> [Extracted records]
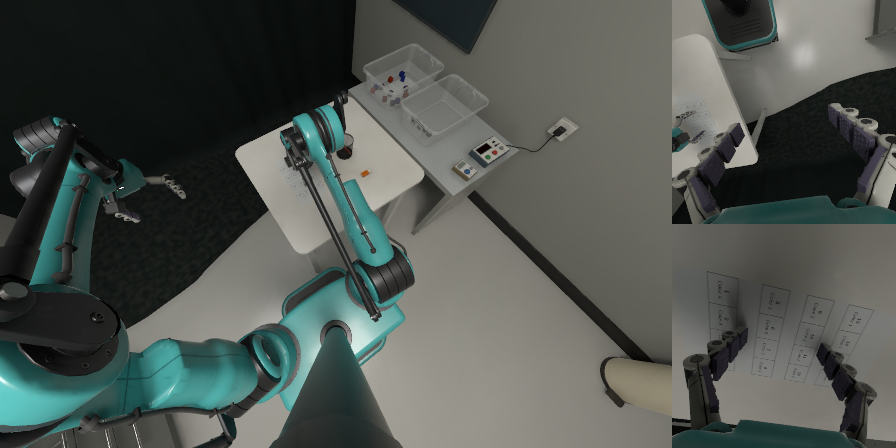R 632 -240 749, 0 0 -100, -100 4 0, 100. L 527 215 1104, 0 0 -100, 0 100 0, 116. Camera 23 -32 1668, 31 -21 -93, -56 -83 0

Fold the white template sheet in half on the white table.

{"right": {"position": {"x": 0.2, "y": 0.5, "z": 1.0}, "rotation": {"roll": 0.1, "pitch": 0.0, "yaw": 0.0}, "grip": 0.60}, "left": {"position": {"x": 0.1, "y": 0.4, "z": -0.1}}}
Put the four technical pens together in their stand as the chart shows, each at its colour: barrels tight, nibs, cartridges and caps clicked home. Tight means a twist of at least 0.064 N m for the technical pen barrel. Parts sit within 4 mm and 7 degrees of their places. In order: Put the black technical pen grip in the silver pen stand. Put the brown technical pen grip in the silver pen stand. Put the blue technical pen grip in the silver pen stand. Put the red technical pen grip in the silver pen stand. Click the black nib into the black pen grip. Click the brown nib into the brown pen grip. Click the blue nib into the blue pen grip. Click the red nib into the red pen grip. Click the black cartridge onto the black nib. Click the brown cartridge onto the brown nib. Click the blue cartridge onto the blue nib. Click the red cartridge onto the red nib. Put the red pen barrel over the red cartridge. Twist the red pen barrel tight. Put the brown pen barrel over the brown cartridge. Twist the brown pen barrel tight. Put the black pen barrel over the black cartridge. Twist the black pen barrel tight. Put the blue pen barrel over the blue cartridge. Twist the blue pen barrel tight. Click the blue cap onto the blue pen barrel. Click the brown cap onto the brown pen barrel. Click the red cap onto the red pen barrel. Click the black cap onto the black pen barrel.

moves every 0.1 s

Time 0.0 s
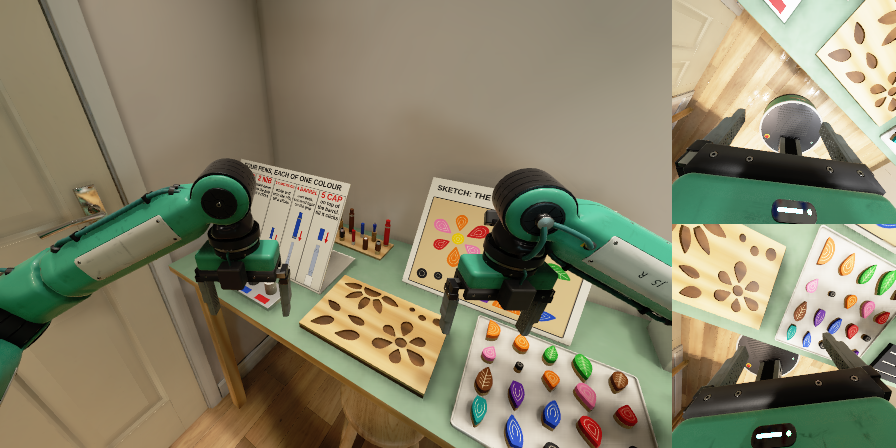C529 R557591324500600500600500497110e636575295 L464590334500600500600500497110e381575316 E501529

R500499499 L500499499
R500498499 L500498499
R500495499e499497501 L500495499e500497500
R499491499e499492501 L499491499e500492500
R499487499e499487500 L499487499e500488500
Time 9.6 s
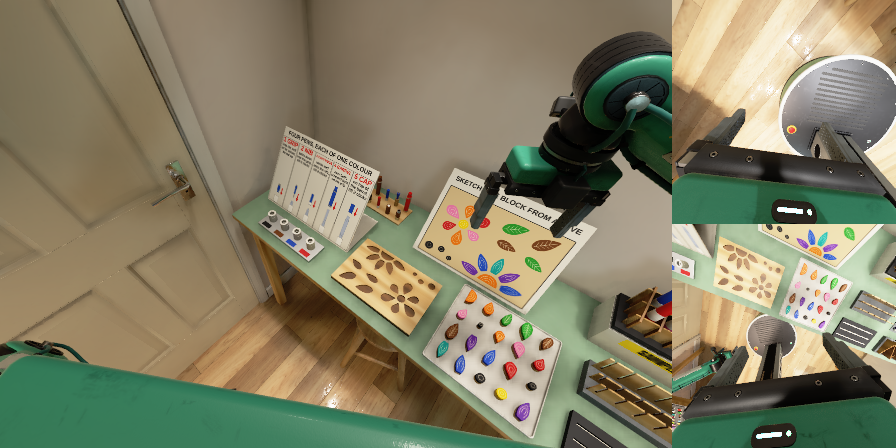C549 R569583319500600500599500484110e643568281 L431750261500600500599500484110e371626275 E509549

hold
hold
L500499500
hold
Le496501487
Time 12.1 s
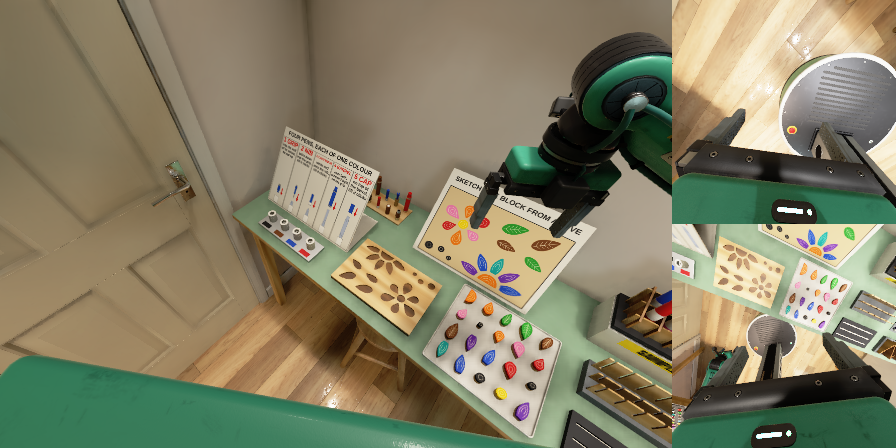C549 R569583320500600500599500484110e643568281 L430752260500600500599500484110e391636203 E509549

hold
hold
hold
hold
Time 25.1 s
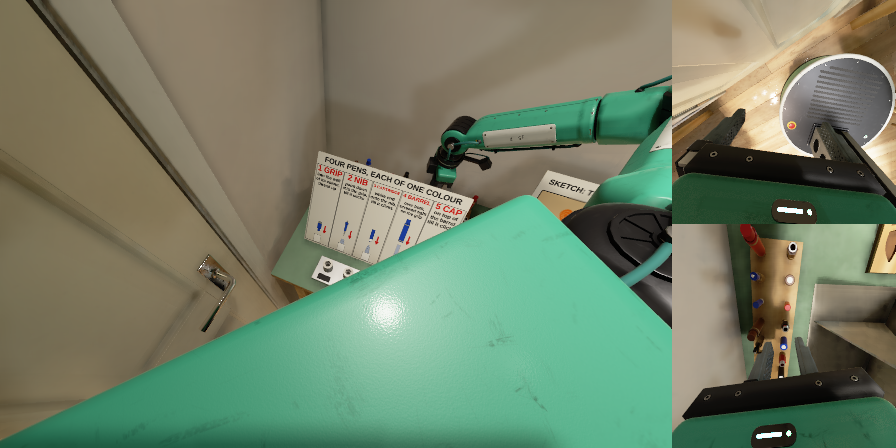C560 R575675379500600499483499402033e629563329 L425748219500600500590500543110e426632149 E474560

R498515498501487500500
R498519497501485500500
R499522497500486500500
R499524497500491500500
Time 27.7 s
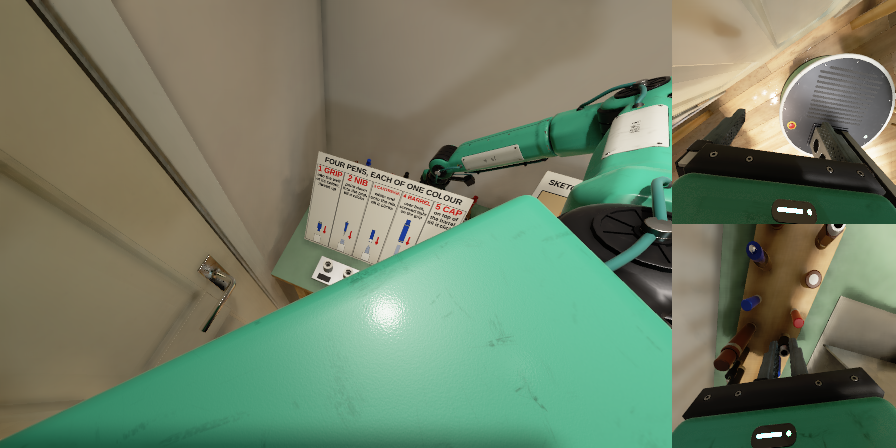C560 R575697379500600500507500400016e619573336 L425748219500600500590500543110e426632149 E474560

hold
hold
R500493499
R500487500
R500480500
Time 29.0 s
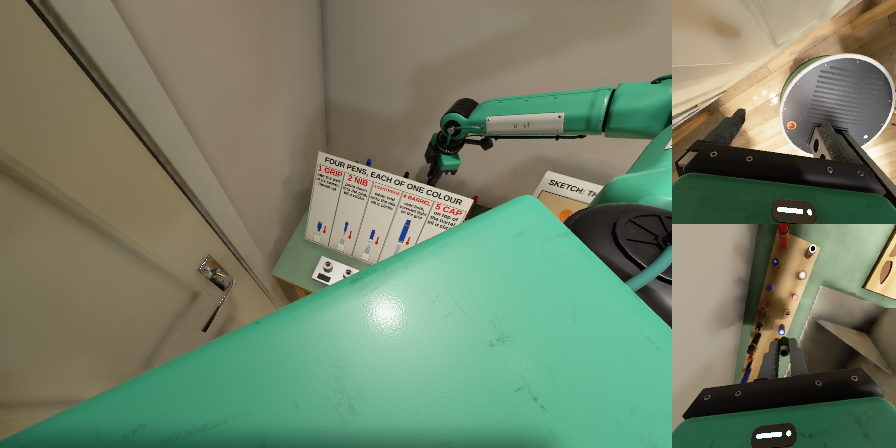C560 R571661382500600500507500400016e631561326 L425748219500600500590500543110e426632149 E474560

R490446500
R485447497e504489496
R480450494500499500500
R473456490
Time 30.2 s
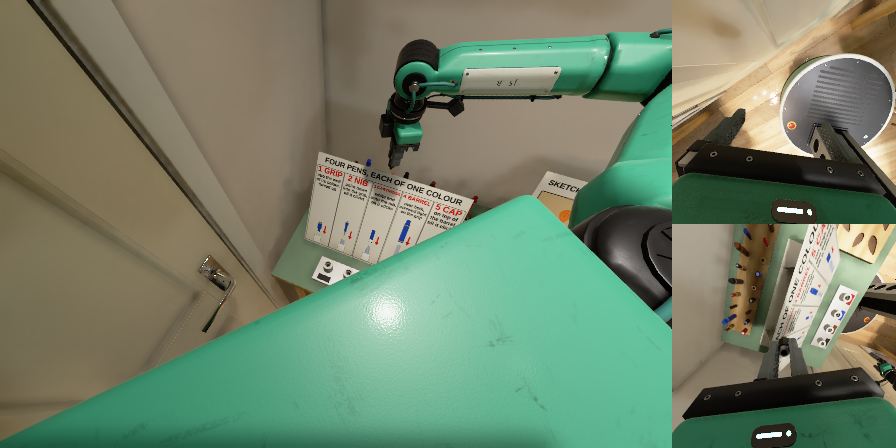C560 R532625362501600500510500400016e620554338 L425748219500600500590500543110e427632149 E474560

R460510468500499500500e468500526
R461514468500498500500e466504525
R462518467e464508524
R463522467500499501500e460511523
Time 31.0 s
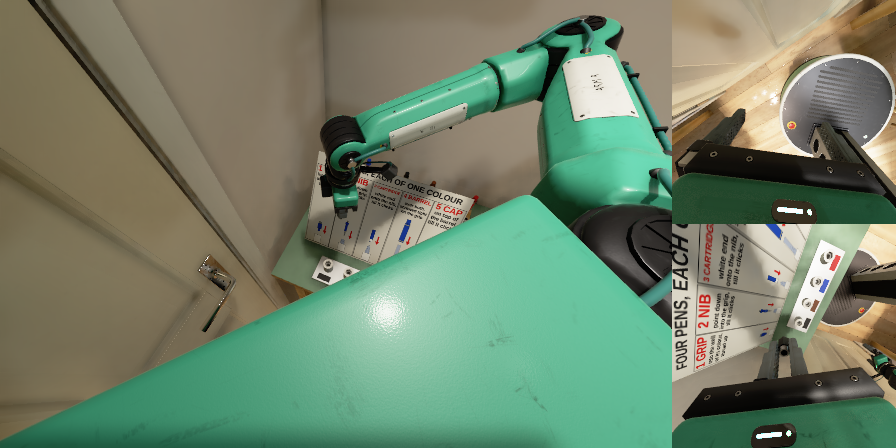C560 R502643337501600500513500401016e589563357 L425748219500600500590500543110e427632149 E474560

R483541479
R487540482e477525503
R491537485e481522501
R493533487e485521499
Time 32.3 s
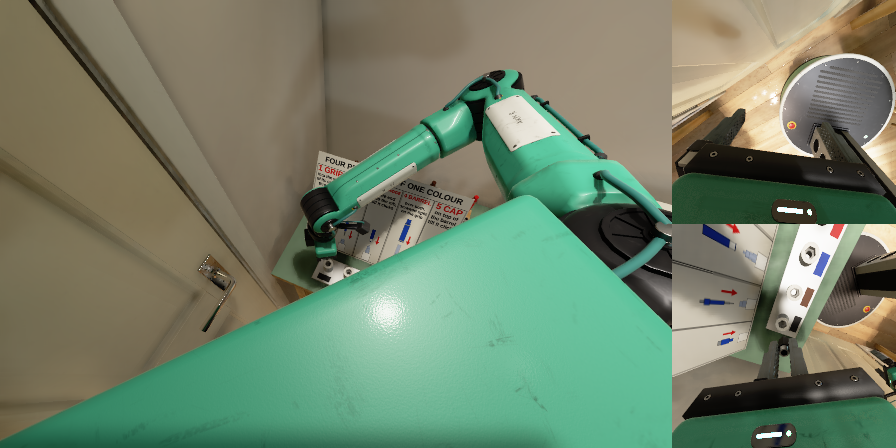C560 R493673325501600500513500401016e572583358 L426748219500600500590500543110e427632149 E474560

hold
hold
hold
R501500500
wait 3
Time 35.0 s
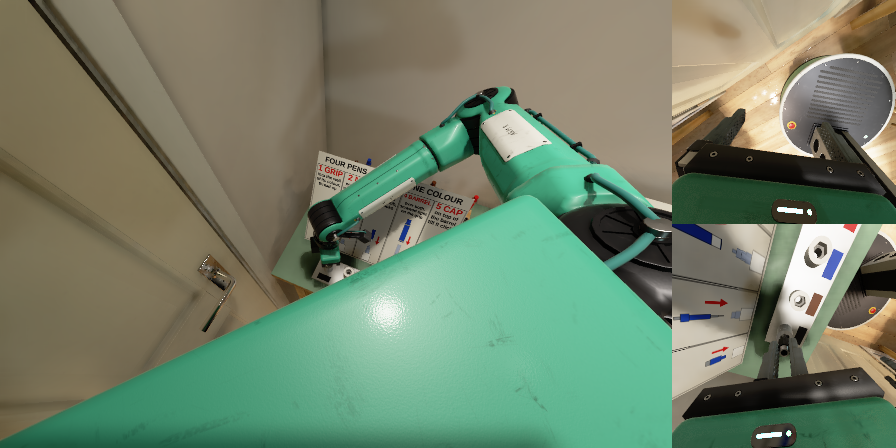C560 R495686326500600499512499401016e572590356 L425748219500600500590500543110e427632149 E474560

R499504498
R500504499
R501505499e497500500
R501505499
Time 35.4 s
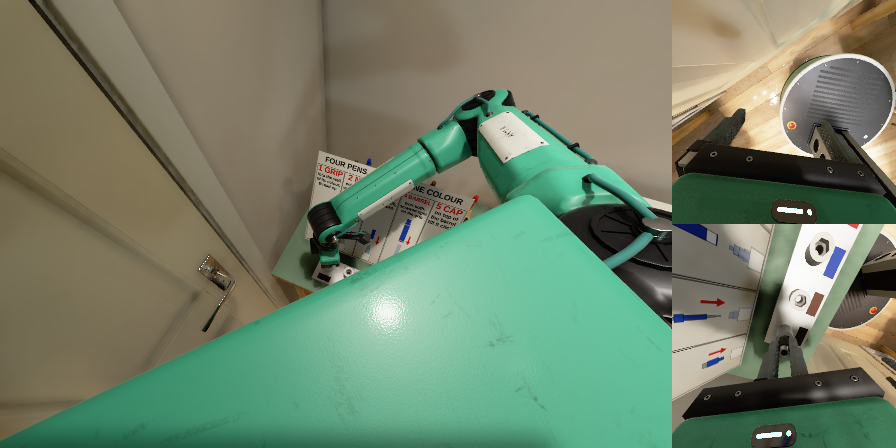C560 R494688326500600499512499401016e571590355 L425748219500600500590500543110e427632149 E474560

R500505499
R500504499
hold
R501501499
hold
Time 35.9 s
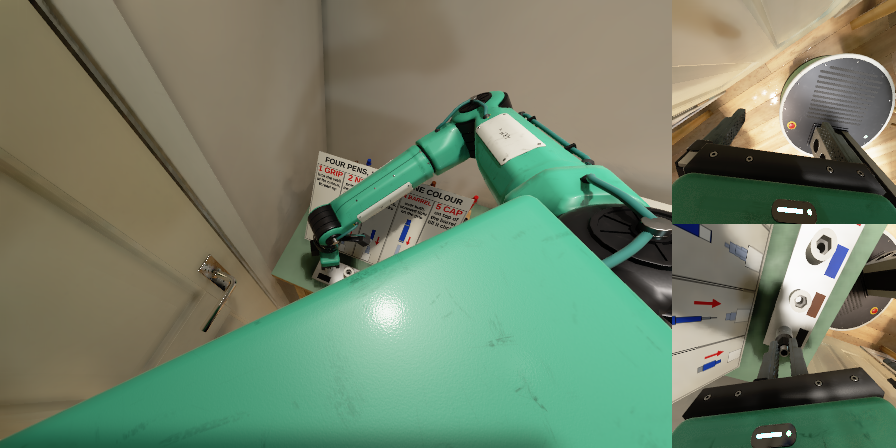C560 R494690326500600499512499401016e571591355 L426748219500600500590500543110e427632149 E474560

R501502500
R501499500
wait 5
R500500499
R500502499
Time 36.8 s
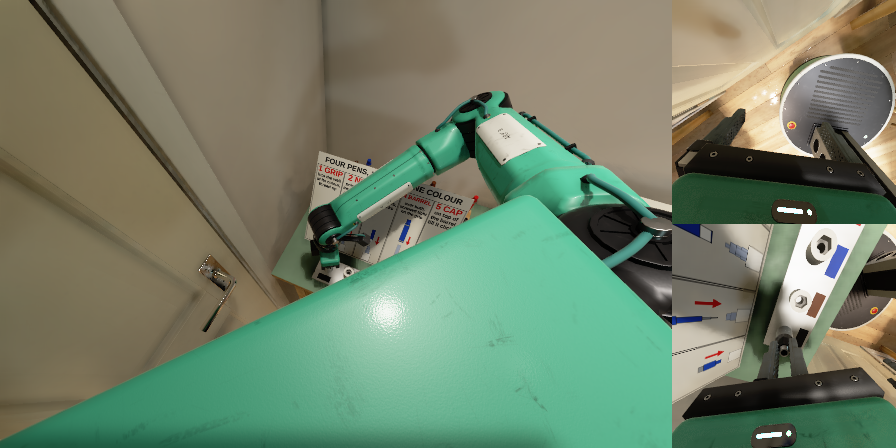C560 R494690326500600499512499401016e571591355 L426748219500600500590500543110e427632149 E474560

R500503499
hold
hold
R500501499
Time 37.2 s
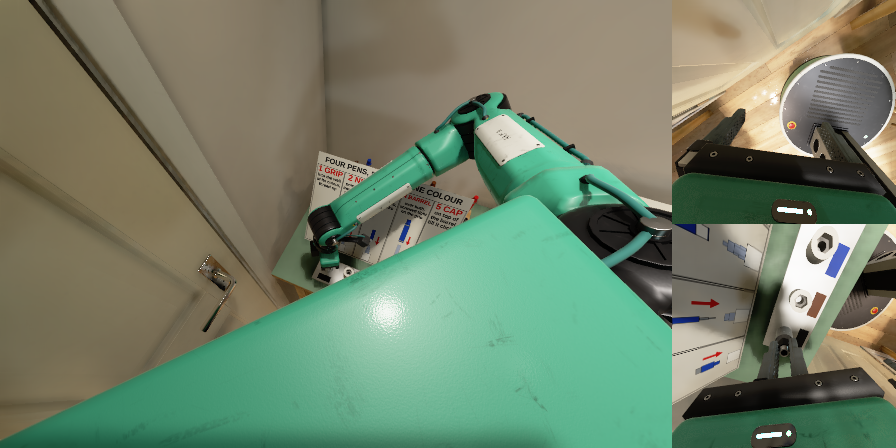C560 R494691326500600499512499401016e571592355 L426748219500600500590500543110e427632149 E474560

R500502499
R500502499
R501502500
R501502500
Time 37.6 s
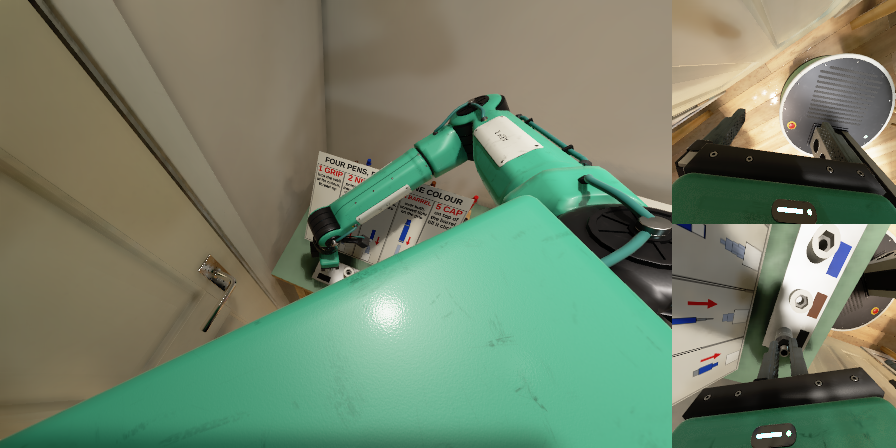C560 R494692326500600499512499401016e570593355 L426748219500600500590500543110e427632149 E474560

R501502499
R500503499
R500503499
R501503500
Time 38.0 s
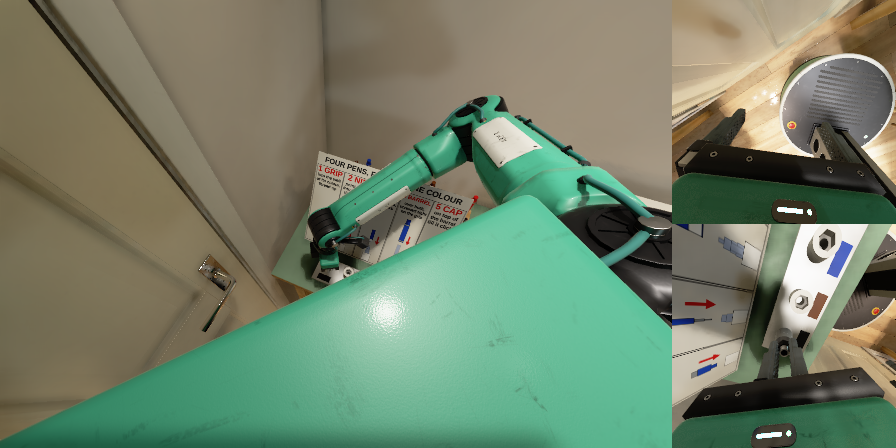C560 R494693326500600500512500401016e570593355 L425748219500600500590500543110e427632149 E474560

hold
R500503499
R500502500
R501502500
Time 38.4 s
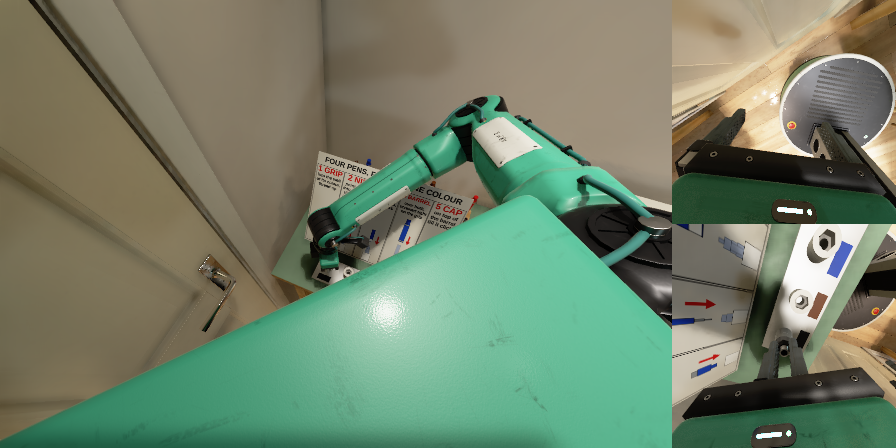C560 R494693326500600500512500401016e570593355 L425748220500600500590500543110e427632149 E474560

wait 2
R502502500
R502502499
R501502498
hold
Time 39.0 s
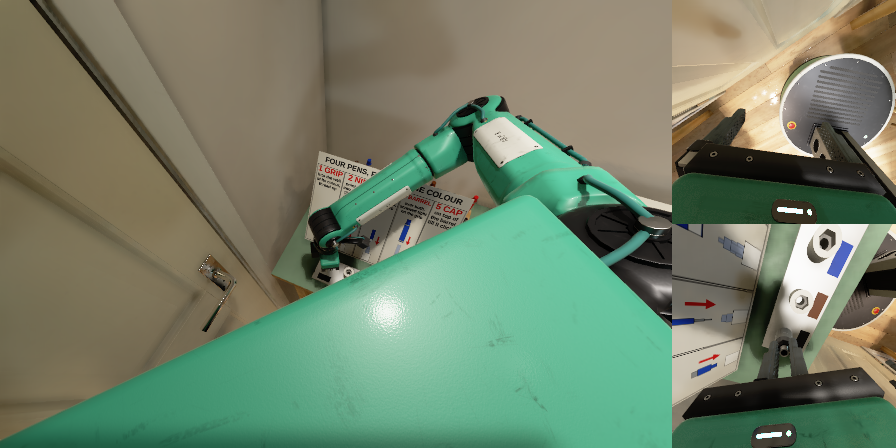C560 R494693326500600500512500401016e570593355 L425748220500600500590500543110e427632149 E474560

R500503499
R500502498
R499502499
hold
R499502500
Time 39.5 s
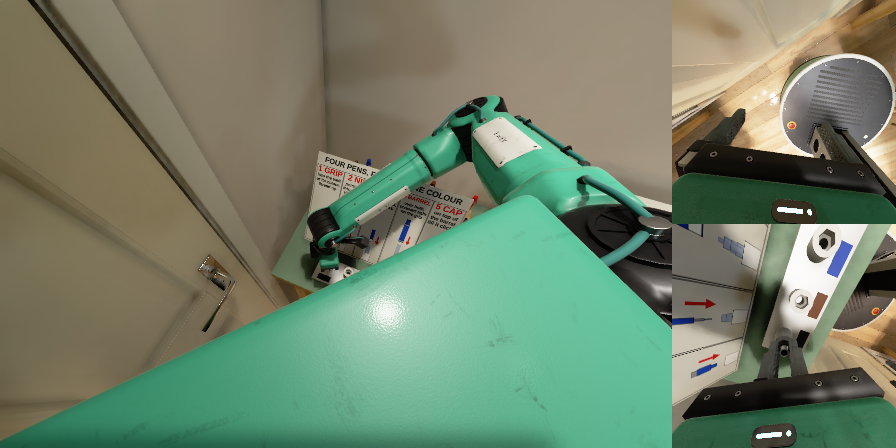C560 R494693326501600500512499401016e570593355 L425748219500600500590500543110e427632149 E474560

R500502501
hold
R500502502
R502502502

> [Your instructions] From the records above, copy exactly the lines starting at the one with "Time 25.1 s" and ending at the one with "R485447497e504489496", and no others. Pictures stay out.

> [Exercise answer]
Time 25.1 s
C560 R575675379500600499483499402033e629563329 L425748219500600500590500543110e426632149 E474560

R498515498501487500500
R498519497501485500500
R499522497500486500500
R499524497500491500500
Time 27.7 s
C560 R575697379500600500507500400016e619573336 L425748219500600500590500543110e426632149 E474560

hold
hold
R500493499
R500487500
R500480500
Time 29.0 s
C560 R571661382500600500507500400016e631561326 L425748219500600500590500543110e426632149 E474560

R490446500
R485447497e504489496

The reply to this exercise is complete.